The qLiNE approach could facilitate robust, quantitative biosensing at point-of-care and point-of-use settings. The key innovation was the combined use of a reference card and a software-based image processing; this approach automatically corrected imaging aberrations (e.g., illumination and alignment) and camera-specific variations, thereby extracting optical signals at high precision. Implementing qLiNE required no extra hardware, allowing most smartphones to be converted into a universal optical detector. Prior assay systems have also used reference cards for robust colorimetric analyses,[39,40] but they needed recalibration for different phone types or ambient conditions[39,40] or performed regression analyses to correct the color space at each measurement.[41] In contrast, recalibration was unnecessary and the color correction was much simpler with qLiNE. We proved the qLiNE concept by optimizing it for CTS detection with LFA. When challenged under different ambient light settings, qLiNE produced consistent analytical signal to enable unbiased comparison between assay results. The qLiNE-LFA also quantified CTS amount in saliva, which made it easy to detect CTS level changes induced either by biological rhythms or by stressors. End-users could perform this quantitative assay without the need to generate a calibration curve; sensor manufacturers can provide the most relevant calibration data through a remotely update in the qLiNE app.

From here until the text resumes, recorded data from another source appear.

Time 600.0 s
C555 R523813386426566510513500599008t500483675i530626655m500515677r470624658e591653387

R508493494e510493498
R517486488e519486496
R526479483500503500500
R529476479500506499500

We identified several technical aspects for future exploration. First, we may consider applying a deep neural network to improve the image correction algorithm.[42] Using the smartphone-based qLiNE can speed up this process by allowing us to crowdsource a large number of images. Training the neural network with images from diverse use cases would make it more robust than the current algorithm. Second, we need to assess qLiNE performance with different color signals that can be generated by changing the size, shape, and the composition of nanoparticles.[43] This study will test the robustness and universality of the qLiNE algorithm. We should also consider adopting new blocking strategies,[44,45] which would reduce nonspecific target binding on nanoparticles and enhance the assay specificity. Third, we can expand to other detection targets that require accurate quantification in colorimetric assays, including drugs, environmental hormones, food toxins, and proteins.[12,46−48] With these improvements, qLiNE would make ubiquitous smartphones a power tool for various sensing applications, including personal healthcare, environment monitoring, and public safety.